A cell in which the following reaction occurs:
\[ \text{Zn}_{(s)} + \text{Cu}^{2+}_{(aq)} \rightarrow \text{Zn}^{2+}_{(aq)} + \text{Cu}_{(s)} \] has standard electrode potential \(E^\circ_{\text{cell}} = 1.1~\text{V}\) at \(298~\text{K}\). Calculate the standard Gibbs energy and the equilibrium constant of the cell reaction.

Hint:

Use \(\Delta G^\circ = -n F E^\circ\) first to find the energy change, then connect to the equilibrium constant via \(\Delta G^\circ = -RT\ln K\). For quick order-of-magnitude checks, convert to base-10 using \(\log_{10}K = \dfrac{n F E^\circ}{2.303\,RT}\).

Answer 1

For a galvanic cell at standard state, \(\Delta G^\circ = -n F E^\circ_{\text{cell}}\) and \(\Delta G^\circ = -RT \ln K\). Hence, \(K = \exp\!\left(\dfrac{n F E^\circ_{\text{cell}}}{RT}\right)\).
Given: \(E^\circ_{\text{cell}} = 1.1~\text{V},~T = 298~\text{K},~F = 96485~\text{C mol}^{-1},~R = 8.314~\text{J mol}^{-1}\text{K}^{-1}\).
Overall reaction involves transfer of \(n = 2\) electrons.

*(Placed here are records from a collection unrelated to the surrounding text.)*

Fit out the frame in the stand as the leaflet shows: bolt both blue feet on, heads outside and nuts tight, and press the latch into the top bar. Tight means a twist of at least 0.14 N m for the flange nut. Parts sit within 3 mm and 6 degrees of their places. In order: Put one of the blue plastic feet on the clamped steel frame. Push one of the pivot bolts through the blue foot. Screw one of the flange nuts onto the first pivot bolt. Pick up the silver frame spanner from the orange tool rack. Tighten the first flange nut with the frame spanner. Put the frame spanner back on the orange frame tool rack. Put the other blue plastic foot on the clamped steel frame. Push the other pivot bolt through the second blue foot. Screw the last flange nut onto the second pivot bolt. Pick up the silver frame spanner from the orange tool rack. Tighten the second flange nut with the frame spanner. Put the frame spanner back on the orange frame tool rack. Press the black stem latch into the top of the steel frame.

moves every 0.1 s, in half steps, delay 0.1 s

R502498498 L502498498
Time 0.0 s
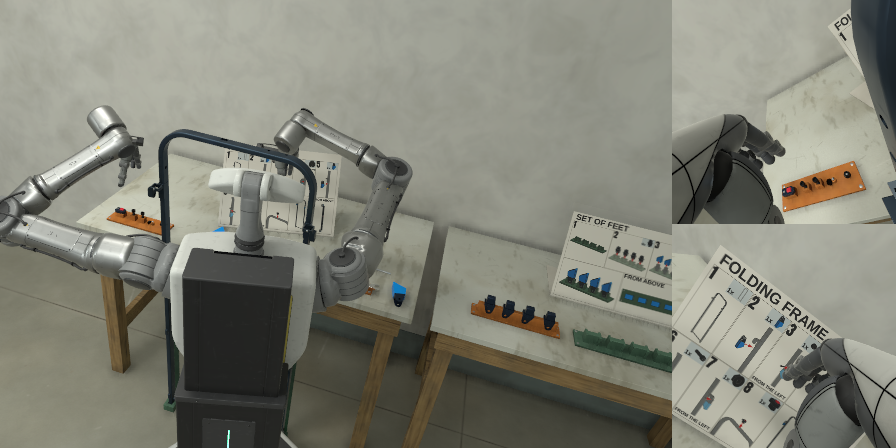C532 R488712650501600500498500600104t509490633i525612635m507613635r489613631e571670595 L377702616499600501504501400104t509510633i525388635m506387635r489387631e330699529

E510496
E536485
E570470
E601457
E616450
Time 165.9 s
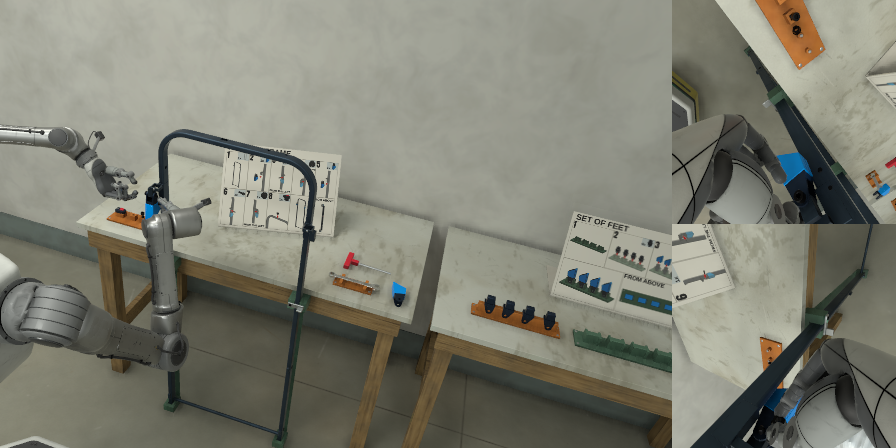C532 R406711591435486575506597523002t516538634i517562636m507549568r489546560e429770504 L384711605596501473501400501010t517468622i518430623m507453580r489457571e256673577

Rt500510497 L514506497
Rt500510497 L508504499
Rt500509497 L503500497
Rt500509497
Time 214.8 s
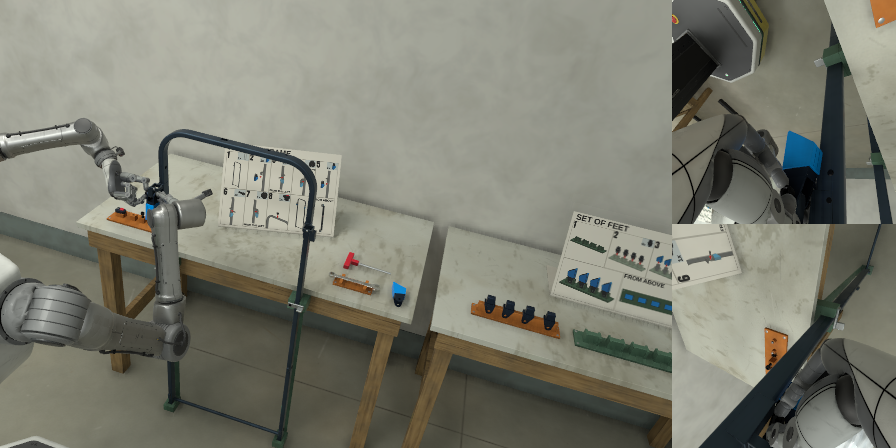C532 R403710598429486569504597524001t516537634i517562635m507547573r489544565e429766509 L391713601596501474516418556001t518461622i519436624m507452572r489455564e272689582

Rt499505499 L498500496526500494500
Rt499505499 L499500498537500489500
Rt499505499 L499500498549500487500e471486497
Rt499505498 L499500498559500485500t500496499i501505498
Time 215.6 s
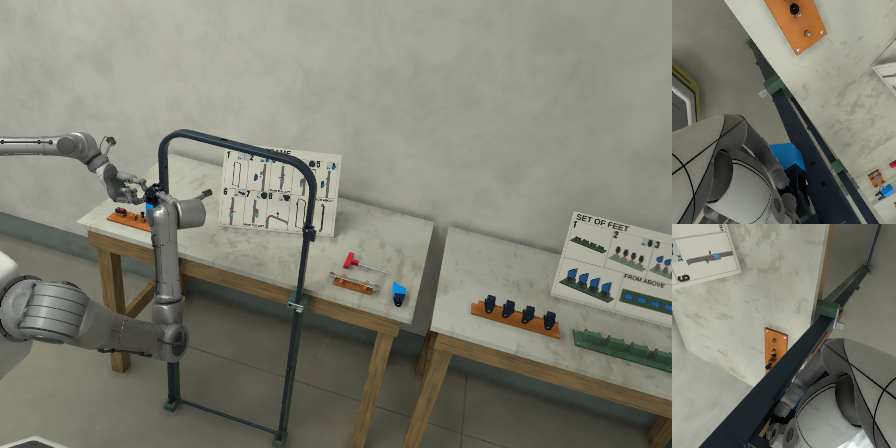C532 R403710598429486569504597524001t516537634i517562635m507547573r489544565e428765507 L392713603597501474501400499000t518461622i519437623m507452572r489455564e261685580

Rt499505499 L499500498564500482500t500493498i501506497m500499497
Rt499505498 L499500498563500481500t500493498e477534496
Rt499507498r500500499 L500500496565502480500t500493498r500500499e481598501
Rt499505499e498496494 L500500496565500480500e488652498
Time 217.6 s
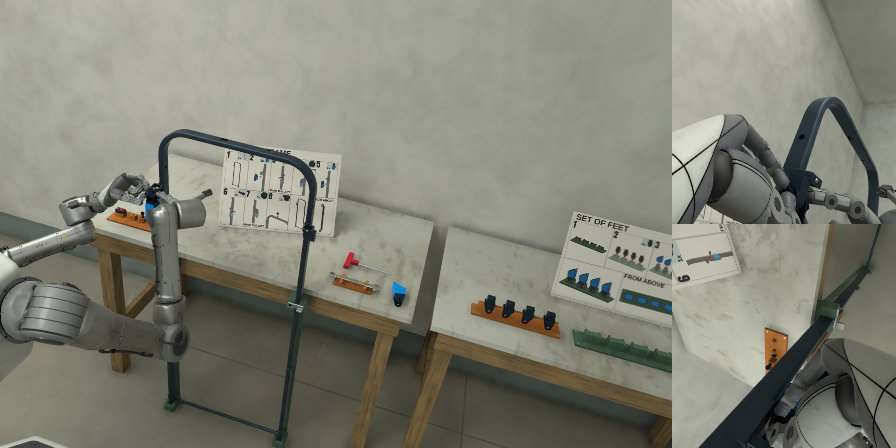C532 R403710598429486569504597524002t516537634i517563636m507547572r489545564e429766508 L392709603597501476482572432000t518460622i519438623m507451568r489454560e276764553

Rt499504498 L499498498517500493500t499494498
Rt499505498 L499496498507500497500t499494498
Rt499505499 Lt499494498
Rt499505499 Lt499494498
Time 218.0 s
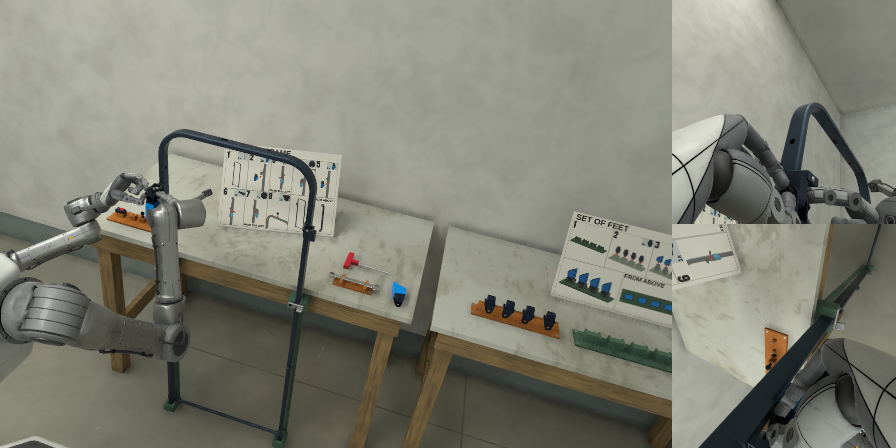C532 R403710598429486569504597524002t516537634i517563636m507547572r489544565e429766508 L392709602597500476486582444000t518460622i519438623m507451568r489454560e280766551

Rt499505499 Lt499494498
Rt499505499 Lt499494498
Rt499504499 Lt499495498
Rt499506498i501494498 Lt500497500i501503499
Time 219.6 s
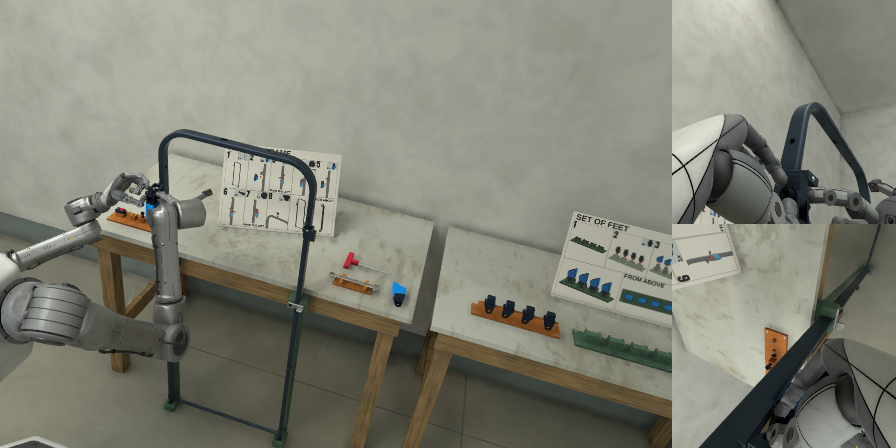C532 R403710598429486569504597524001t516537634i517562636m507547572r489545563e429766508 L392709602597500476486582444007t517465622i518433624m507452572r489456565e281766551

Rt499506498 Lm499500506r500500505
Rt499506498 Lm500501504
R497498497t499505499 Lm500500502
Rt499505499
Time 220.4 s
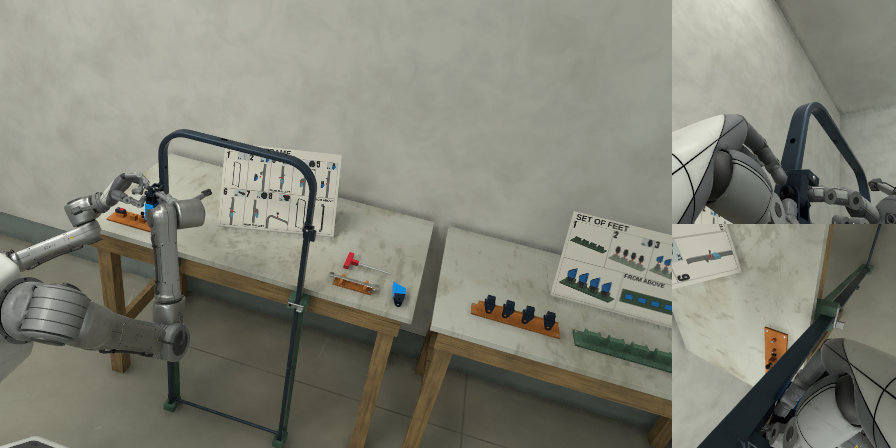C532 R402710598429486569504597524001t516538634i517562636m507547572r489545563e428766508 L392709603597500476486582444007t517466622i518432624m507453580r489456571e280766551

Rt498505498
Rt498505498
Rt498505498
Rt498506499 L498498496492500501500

Step 1: Calculate standard Gibbs energy change.
\[ \Delta G^\circ = -n F E^\circ_{\text{cell}} = -(2)(96485)(1.1)~\text{J mol}^{-1} = -2.12267\times 10^{5}~\text{J mol}^{-1} = \boxed{-2.12\times 10^{5}~\text{J mol}^{-1} \; (= -2.12\times 10^{2}~\text{kJ mol}^{-1})} \]

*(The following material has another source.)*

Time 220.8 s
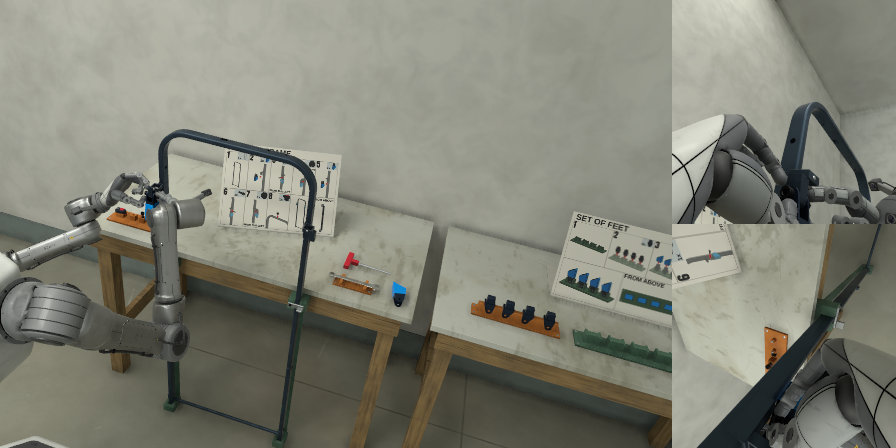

Step 2: Calculate equilibrium constant.
\[ K = \exp\!\left(\frac{n F E^\circ_{\text{cell}}}{RT}\right) = \exp\!\left(\frac{(2)(96485)(1.1)}{(8.314)(298)}\right) = \exp(85.65) \] \[ $\Rightarrow$ \ \log_{10}K = \frac{85.65}{2.3026} = 37.20 \ $\Rightarrow$ \ \boxed{K \approx 1.6 \times 10^{37}} \] Answer: \(\boxed{\Delta G^\circ \approx -2.12 \times 10^{5}~\text{J mol}^{-1} = -212~\text{kJ mol}^{-1}, K \approx 1.6\times 10^{37}}\).